When I was growing up I was aware of feminism but not personally touched by it. I'd heard I Am Woman, I'd read about 'bra burning' and seen protests on TV but it was an abstract awareness, something that didn't seem to directly apply to my life.
When I started work as a teenager in the late 70's that changed.
My first bosses in the bank were all women who had had to out-fight or outlast the men around them to finally attain their positions. They came from an era where women had to resign if they married so they were all still single and absolutely dedicated to their jobs. As they advanced, they were told position by position that they could not fulfill the role as they were in some way inferior to men.
These women had all been firsts; the first female Signing Officer, Ledger Supervisor, Sub Accountant, Assistant Accountant, Accountant. Eighteen-year-old me could not believe that anyone had ever said no to these women. They were confident, competent and powerful and yet at every stage, their career paths had been blocked and were still being slow-tracked. They had had to be twice as good and twice as “nice” and fight each step of the way.
"Women need to be angry. If not for ourselves then for our sisters and for those that come after us. We need to own our anger and use it as a positive and directed force."

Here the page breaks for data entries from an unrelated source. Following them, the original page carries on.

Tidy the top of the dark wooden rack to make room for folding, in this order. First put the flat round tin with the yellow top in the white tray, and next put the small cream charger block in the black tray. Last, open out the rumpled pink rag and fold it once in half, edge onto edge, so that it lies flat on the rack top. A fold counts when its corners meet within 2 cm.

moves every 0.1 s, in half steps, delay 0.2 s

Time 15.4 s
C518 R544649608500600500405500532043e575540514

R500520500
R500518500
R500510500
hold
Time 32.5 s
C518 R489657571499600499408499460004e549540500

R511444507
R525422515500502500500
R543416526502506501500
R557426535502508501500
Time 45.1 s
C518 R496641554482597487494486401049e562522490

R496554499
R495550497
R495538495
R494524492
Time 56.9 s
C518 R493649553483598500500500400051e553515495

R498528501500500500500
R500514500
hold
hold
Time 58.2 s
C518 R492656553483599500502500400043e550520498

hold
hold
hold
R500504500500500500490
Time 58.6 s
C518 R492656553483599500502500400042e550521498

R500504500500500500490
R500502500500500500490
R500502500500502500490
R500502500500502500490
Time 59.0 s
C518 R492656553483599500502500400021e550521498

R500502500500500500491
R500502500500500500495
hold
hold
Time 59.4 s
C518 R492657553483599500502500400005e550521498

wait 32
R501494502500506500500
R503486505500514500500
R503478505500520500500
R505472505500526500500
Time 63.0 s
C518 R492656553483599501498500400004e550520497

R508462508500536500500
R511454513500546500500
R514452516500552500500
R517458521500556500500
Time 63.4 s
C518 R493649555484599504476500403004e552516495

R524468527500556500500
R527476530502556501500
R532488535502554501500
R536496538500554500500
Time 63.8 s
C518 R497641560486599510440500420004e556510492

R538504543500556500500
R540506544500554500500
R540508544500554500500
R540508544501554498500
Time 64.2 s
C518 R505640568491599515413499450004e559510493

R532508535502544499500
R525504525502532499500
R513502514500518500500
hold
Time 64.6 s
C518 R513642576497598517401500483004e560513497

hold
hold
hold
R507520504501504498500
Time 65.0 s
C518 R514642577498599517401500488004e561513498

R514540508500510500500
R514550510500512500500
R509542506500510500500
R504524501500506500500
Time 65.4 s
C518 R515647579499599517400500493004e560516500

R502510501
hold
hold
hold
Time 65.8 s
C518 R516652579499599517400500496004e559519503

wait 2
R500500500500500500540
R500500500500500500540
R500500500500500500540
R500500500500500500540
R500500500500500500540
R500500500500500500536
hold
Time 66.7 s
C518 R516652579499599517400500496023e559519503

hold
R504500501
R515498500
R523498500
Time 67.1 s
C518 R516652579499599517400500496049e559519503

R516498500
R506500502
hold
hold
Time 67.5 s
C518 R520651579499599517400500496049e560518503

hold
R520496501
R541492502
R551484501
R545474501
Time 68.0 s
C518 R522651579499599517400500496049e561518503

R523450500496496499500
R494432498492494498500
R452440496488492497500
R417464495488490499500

Even in what we then considered our emancipated state we were aware, as young female bank officers, that getting engaged and married was going to slow our progress. To those higher up, getting married for women inevitably meant "having babies".
Women who married and had families found that it took some time for the workplace to catch up with the idea that they intended to continue with their careers. During this period we gained the right to Maternity Leave but in private companies that meant that at the end of 12 months you were guaranteed a job at the same salary level - there was no maternity leave salary. Nor was there a guarantee that the job you returned to would be the one you left or even in the same location.
Still, we were the first generation with those options. I could have a family and work and study and change careers, which wasn't easy with three children and a husband who was often away, but I could do it.
There were and are many women for whom the idea of having choices like mine is beyond contemplation. The big picture that I was probably too tired to see back then was that, regardless of how difficult it was, the fact that I could do it was a by-product of privilege. I was standing on the shoulders of the women who came before me.
The idea that feminism is no longer needed is a dangerous concept. Equality doesn’t just happen, it is a process and usually one that comes painfully slow and at a cost. It takes action and positive reinforcement.
Women need to be angry. If not for ourselves then for our sisters and for those that come after us. We need to own our anger and use it as a positive and directed force. Instead of just crying quietly and in private over abuse and the misuse of power we need to call it out.
We need to recognise that for countless generations women as a whole have been the 'other' - those without power or agency. That what we have even now can be a fragile veneer of equality when it really counts, one that cracks and fissures regularly in the push and shove of the 'real world'.
It is into those cracks and fissures that women who are victims of abuse, domestic and other violence fall.
If we can’t be angry for ourselves in our relatively safe and privileged world it behoves us to be angry for what is done to or suffered by others. In that anger we should examine what we accept and what we have accepted as normal, the things that women just do. We all need to be angry until we can all be safe. We all need to vocalise until we all have voices. We all need to listen and share with empathy the stories of our sisters and our allies who feel that they will never be heard.
We need to stand with honour supporting all women in memory of those who went before us and with strength for those that follow.